Statutory Wills are not to be confused with court authorised Wills for minors (Wills for children).
There is a difference between the two, under the Succession Act 1981 (Qld) “the Act”. According to the Act, the making of a Will for a minor who has testamentary capacity is different from the making of a Statutory Will for a person (whether that person be an adult or a minor) who lacks testamentary capacity.
As a general rule, minors are legally prohibited from making Wills.
There are circumstance though where the Court may decide otherwise. In that case, the Court will authorise the making of a Will by a minor where there is compelling reason for them to do so.
This is generally where the minor possesses or will possess a significant asset pool prior to their 18th birthday, and wishes to divide their estate in a manner which is not consistent with the rules of intestacy.
Wills for minors – how does it work?
A minor or a person other than the minor may make an application for court authorisation for a Will.
Section 19 of the Act gives the court the power to make an order permitting a minor to make, alter or revoke a Will. Before this happens, the court may only make such an order if it is satisfied that:
- The minor understands the nature and effect of the proposed Will, alteration or revocation and the extent of the property dealt with under that Will, alteration or revocation;
- The proposed Will, alteration or revocation accurately reflects the intentions of the minor; and
- It is reasonable in all the circumstances that such an order be made.
This is similar to statutory Wills in that the application must provide the proposed Will to the court, and the court must approve the proposed Will.
In the South Australian case of Re J (LC)  SASC 20, the minor was awarded damages from a personal injury suit. The minor possessed a sum of approximately $630,000.00 at the time of the making of the application.

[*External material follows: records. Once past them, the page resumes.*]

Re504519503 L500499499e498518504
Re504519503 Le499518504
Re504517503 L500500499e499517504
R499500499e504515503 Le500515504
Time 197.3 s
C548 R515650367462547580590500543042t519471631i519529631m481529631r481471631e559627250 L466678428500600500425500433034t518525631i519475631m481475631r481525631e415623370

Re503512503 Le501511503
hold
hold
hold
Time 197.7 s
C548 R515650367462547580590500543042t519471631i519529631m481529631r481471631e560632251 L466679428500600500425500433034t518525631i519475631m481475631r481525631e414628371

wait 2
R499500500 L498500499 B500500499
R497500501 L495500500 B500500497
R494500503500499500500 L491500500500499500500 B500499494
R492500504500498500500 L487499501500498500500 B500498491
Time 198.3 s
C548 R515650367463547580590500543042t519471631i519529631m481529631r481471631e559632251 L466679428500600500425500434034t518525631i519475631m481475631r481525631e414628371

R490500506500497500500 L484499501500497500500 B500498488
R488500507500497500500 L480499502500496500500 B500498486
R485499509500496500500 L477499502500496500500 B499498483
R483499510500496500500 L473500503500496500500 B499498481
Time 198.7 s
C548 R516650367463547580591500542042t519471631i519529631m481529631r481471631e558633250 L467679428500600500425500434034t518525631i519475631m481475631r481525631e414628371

The minor lived with her maternal grandparents. Her mother had passed away when she was 2 years old and her relationship with her father was tainted.
The minor wished to leave a sum of $20,000.00 to her father upon her death, and the rest and residue of her estate (after the payment of funeral and testamentary expenses) to her maternal grandparents.
Under the laws of intestacy, her father would have had a majority interest in her estate if she had passed away without a Will prior to obtaining the age of 18 years.
After considering her situation and reasons, the Court was satisfied of the minor’s understanding of the effect of the application and the terms of the proposed Will. The court authorised the making of the Will by the minor.
We look at another Queensland case of Re K  QSC 94, where Atkinson J authorised the making of a Will by a minor who had suffered very serious personal injuries, which were the subject of a law suit at the time of the making of the application. It was expected that the claim would settle prior to the minor obtaining the age of 18 years for a significant award of damages (given the extent of his injuries). The minor lived with his mother, who had been his sole carer since he was released from hospital, and he had “virtually nothing to do with his father”. The minor therefore wished to leave his estate entirely to his mother should he predecease her. Were he to die intestate prior to obtaining the age of 18 years, the disposition of his estate would not have matched his testamentary wishes. Upon consideration of the evidence, the court was satisfied of the matters required by section 19 of the Act and authorised the making of a will by a minor.